One surprising result of this study was that those with fewer naevi were found to be more likely to develop a new naevus than those with more naevi. This could be because in individuals with numerous naevi, those naevi destined to manifest throughout the course of an individual's lifetime have already appeared. Another possible explanation for this is observer limitations, despite the aid of TBP. A singular new naevus may be more easily detected on a patient with fewer naevi, where it is contrasted by a less distracting background. A singular new naevus on a person with > 50 naevi may be inadvertently missed, either by background visual interference or by the increased probability that the border overlaps with an existing naevus.
Change is sensitive for detection of malignant lesions, but not very specific. In fact, < 3% of all changing lesions will prove to be melanoma.[12, 14] While new naevi in patients with a history of melanoma should alert the physician to closer examination of the lesion, experience shows that given the presence of a benign dermoscopic pattern, one may adequately monitor new lesions rather than conduct excision. Consistent with these findings, of the 109 new naevi identified, only four, or approximately 3·7%, proved to be melanoma.

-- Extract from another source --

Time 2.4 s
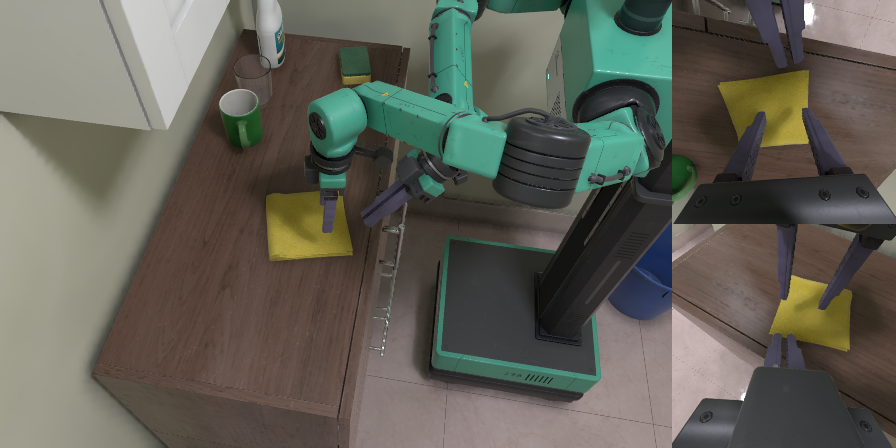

Results of a recent embryogenic study have elucidated two distinct pathways of melanocyte precursor cell migration, a deep ventral pathway and a superficial–dorsolateral pathway. The ventral migration of melanocytes is linked to migration along nerve trunks, and this pathway may result in the development of predominantly intradermal or compound naevi. We speculate that naevi arising via this pathway are determined in utero, are not directly influenced by UV radiation, and give rise to predominantly globular naevi. Most of these naevi will become clinically manifest during childhood, accounting for most naevi in children being of the globular type.
The SONIC study has revealed that globular naevi do not transform into reticular naevi. A possible explanation may relate to the pathways of melanocyte migration during embryogenesis. The superficial–dorsolateral migration of melanocyte precursors may be primarily responsible for the deposition of melanocytes along the dermoepidermal junction. Perhaps UV radiation can more readily reach these melanocytes, resulting in alterations that may trigger the formation of naevi with a junctional component, which often manifest a reticular pattern under dermoscopy. Thus, many of these reticular naevi may truly be considered acquired naevi. In contrast, many of the intradermal naevi, even if appearing after childhood, may represent congenital naevi or tardive congenital naevi.
The study is limited in its ability to define the dynamic nature of the natural history of naevogenesis completely by the fact that no data were collected on changing or regressing naevi. Further investigation into these aspects of naevogenesis is warranted. Additionally, this study was limited in its collection of data regarding the presence or absence of scalp naevi, buttock naevi, dorsal foot naevi and iris naevi, which could have been used to define a subpopulation with the dysplastic naevus syndrome defined by Newton and supported by the World Health Organization.
This study provides support for the theory that naevogenesis is a dynamic process occurring throughout life, with new naevi continuing to develop into adulthood, with an incidence of 202 new naevi per 1000 person-years of follow-up. The IRR for naevus development is higher in the youngest age quartile and in patients with HRNP. Newly acquired naevi tend to develop on the trunk, and show a predominant dermoscopic reticular pattern.